I'll definitively read the other "fairy tales delinquent" short stories though ^^ I wanna know if the little mermaid was actually a child saved from slipping on the side of a swimming pool by the life guard ^^
Lucaluca
Level 51
Joined: 11/20/2014
Threads: 73
Posts: 580
Posted: 7/10/2015 at 12:59 PM Post #3
I made one for Rapunzel, and I'm working on Belle. The first one was actually a school project lol.
Kyndred
Level 14
Joined: 8/25/2015
Threads: 2
Posts: 6
Posted: 8/29/2015 at 8:24 AM Post #4
Okay, you did ask for ratings.


Cute idea, but needs a lot of work. Your sentence structure needs fixing, and honestly, you don't get 'tested' for 'insanity'. You can say she was evaluated, possibly for things such as being a compulsive liar, etc, but this just smacks of not doing your research.

Also, almost every sentence you have starts with 'She'.

It's a cute, clever idea, but it reads awkwardly and clunkily. Also, spell check and grammar check are your friends.
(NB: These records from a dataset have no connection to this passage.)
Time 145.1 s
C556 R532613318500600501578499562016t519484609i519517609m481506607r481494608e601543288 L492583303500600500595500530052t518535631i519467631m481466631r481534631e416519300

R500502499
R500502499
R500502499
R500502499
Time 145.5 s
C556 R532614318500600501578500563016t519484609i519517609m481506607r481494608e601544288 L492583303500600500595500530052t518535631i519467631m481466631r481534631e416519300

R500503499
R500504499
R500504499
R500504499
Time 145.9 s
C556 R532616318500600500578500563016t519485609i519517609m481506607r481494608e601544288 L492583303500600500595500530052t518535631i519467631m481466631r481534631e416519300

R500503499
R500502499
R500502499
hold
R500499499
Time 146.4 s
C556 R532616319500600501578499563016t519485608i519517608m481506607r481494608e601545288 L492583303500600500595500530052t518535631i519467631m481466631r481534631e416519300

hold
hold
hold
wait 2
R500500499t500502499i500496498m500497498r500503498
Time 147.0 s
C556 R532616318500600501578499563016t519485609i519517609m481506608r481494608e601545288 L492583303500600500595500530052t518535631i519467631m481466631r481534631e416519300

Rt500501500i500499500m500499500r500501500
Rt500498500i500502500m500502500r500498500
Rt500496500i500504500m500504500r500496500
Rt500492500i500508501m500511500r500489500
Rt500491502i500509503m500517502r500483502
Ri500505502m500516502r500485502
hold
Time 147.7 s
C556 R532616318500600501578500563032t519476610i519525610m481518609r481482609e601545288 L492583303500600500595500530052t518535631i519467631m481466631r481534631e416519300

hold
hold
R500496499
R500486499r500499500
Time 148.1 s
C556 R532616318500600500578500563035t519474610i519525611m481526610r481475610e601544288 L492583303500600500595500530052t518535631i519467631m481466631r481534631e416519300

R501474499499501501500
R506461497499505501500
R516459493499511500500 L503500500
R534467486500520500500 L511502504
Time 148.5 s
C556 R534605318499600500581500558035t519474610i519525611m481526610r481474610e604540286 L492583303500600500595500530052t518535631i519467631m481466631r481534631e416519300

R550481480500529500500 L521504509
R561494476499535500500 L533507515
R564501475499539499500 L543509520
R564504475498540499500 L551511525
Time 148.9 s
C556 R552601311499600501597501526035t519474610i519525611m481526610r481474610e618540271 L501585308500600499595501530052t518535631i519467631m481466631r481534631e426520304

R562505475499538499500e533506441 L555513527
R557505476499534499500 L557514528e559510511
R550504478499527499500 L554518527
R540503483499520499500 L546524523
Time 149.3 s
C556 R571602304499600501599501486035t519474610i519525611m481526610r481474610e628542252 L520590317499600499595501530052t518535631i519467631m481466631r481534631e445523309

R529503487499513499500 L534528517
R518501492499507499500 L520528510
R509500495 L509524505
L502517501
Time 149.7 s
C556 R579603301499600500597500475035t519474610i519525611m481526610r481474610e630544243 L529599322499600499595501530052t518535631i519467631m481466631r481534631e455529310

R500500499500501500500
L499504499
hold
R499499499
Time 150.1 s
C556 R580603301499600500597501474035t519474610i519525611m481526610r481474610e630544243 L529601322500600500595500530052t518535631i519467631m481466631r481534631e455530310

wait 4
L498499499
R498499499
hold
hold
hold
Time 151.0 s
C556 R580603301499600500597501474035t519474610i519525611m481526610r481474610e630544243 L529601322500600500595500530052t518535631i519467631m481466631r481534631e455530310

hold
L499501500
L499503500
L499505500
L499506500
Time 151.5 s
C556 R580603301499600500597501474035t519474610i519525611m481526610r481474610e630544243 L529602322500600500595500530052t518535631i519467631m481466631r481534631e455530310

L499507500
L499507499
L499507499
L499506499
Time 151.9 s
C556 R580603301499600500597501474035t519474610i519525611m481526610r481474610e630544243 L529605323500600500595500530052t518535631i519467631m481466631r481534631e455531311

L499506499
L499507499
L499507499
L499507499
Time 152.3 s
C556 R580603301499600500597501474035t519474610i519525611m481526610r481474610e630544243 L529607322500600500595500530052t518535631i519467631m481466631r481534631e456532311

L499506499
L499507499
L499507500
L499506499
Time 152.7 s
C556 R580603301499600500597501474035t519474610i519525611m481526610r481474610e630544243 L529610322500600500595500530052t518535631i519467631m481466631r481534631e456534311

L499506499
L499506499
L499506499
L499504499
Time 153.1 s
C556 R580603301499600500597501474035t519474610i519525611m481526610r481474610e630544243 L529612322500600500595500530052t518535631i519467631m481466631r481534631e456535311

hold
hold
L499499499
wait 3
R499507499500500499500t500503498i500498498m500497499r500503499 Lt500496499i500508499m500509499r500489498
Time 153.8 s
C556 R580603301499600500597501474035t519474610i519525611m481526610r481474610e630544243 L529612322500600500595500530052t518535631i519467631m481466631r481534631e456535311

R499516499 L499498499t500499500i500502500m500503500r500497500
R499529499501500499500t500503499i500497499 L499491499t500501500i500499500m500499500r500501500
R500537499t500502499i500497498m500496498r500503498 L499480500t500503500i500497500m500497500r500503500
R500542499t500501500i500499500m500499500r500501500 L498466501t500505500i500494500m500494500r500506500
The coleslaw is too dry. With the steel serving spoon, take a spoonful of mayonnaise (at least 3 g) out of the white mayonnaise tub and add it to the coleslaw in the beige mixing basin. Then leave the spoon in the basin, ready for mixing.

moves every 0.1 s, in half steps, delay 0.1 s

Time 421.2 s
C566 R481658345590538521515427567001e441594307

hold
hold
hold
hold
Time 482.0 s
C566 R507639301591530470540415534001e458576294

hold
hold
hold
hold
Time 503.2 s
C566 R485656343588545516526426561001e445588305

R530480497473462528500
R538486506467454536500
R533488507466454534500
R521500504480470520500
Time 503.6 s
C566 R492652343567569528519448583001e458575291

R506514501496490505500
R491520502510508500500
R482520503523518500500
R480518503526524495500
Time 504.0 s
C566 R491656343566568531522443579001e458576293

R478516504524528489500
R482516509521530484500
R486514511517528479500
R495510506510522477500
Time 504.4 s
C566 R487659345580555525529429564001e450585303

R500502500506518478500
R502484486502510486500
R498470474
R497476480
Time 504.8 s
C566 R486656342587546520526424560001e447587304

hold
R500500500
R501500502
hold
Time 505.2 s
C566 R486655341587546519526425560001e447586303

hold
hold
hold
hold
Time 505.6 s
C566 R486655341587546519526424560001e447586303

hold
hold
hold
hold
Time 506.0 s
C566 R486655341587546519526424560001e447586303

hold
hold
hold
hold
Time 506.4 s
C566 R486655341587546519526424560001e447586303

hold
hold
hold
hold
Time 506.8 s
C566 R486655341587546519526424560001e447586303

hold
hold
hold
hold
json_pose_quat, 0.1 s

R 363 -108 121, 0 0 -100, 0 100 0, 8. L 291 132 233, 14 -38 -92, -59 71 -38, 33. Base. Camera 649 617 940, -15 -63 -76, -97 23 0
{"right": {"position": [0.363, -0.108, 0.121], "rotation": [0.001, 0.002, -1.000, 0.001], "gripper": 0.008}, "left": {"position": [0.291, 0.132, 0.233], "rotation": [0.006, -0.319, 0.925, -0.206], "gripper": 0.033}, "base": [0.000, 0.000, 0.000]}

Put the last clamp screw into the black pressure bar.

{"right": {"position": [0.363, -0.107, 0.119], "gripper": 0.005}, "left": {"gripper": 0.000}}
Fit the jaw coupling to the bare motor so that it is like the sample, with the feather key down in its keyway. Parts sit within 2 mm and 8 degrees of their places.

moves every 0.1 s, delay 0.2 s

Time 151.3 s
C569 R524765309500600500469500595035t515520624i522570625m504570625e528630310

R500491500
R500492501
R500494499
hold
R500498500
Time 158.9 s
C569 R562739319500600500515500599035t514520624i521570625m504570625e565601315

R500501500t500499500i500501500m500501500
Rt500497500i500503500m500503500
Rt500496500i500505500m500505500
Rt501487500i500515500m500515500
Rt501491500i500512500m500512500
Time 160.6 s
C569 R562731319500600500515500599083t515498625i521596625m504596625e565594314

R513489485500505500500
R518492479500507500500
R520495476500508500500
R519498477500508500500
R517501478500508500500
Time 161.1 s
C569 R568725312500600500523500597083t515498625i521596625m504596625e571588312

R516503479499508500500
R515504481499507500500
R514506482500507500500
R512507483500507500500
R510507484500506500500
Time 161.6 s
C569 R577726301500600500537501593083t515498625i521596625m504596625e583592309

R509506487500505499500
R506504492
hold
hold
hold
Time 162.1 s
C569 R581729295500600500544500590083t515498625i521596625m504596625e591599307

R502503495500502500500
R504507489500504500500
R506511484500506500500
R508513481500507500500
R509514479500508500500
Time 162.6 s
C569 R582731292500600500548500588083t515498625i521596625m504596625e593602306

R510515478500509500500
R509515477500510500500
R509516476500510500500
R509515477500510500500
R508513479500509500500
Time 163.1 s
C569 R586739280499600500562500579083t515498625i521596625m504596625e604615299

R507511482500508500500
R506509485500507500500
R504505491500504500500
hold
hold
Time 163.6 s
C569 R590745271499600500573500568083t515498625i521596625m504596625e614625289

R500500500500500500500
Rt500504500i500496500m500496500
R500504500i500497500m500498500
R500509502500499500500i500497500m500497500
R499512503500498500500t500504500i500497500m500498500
5/10. It's a cute idea, but the execution isn't very well done. Work on making your sentences flow better, do your research when you're going to talk about someone potentially having mental instability, try to avoid starting every sentence with 'she', and honestly, none of this reads like someone professional 'evaluating' anyone. It sounds like a kid gossiping about fellow students. Your idea and point of each story is supposed to be a professional evaluation for a position of some kind, and it needs to sound like that.

Beyond that, 'race' is 'fairy tale character'? That doesn't seem right. I would find something else to use there.